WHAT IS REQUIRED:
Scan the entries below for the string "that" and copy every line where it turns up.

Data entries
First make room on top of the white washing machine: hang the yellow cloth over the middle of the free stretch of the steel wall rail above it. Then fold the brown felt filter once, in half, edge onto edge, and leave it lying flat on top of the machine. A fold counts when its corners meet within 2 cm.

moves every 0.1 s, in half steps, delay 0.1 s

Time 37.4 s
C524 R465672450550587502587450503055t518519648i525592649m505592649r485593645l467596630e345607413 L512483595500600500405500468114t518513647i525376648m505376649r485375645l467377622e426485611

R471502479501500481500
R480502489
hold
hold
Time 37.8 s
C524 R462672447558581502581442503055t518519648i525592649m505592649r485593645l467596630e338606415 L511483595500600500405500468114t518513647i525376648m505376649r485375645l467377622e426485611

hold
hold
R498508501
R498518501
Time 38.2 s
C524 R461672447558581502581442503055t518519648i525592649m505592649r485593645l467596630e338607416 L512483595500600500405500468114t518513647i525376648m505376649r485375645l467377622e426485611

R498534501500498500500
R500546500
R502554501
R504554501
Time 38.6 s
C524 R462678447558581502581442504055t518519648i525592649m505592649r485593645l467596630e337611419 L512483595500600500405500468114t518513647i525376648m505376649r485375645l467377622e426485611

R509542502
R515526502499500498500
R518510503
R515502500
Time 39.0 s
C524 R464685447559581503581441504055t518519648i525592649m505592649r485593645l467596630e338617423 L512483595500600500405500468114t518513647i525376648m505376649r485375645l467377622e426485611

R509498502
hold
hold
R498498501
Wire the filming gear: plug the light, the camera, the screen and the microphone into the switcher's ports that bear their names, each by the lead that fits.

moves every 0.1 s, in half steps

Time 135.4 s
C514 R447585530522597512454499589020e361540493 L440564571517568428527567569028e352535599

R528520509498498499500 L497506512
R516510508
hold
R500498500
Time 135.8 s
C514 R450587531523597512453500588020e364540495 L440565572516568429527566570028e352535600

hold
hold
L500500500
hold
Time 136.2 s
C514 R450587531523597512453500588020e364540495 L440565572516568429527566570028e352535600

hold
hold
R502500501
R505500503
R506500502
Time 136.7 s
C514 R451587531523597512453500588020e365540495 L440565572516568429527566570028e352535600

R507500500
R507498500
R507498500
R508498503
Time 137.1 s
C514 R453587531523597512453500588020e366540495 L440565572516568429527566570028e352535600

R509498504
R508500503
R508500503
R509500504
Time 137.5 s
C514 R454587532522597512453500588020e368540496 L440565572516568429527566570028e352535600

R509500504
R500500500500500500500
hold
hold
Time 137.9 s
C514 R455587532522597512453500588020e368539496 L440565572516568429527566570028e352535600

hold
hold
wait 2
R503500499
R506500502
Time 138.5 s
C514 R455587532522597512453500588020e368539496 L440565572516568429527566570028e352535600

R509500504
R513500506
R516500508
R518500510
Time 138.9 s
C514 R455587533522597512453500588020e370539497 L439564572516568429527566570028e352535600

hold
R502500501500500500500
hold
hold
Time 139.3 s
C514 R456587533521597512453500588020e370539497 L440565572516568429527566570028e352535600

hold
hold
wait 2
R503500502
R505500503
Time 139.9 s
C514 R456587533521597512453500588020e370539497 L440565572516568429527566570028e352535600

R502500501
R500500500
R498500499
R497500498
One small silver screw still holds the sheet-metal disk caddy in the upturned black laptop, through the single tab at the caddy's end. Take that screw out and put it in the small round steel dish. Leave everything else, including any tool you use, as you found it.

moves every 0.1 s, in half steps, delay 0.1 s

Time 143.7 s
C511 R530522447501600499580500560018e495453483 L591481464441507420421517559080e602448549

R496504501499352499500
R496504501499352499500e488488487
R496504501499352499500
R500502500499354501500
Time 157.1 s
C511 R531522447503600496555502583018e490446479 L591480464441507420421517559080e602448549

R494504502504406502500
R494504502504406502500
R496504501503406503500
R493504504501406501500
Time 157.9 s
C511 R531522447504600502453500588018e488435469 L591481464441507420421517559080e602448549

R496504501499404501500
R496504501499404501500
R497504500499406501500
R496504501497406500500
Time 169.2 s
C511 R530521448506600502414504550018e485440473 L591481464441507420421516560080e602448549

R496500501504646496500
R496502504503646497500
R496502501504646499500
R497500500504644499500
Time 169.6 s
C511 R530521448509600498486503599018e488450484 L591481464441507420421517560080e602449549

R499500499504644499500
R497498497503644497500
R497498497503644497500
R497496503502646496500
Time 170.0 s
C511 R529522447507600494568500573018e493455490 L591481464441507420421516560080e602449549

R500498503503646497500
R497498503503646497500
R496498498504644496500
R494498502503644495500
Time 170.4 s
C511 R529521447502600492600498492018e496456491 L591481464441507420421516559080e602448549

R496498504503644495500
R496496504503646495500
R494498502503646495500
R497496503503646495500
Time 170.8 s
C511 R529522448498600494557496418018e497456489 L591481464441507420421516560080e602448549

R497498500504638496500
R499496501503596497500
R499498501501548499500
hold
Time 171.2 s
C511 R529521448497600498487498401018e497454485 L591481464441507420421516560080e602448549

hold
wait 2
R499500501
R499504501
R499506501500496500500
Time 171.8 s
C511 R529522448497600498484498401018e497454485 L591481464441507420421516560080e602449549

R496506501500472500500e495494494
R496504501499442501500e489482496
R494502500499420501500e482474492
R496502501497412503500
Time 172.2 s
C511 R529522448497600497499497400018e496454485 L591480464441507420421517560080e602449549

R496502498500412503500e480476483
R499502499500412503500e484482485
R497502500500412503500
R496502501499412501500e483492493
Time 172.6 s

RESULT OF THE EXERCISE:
Wire the filming gear: plug the light, the camera, the screen and the microphone into the switcher's ports that bear their names, each by the lead that fits.
One small silver screw still holds the sheet-metal disk caddy in the upturned black laptop, through the single tab at the caddy's end. Take that screw out and put it in the small round steel dish. Leave everything else, including any tool you use, as you found it.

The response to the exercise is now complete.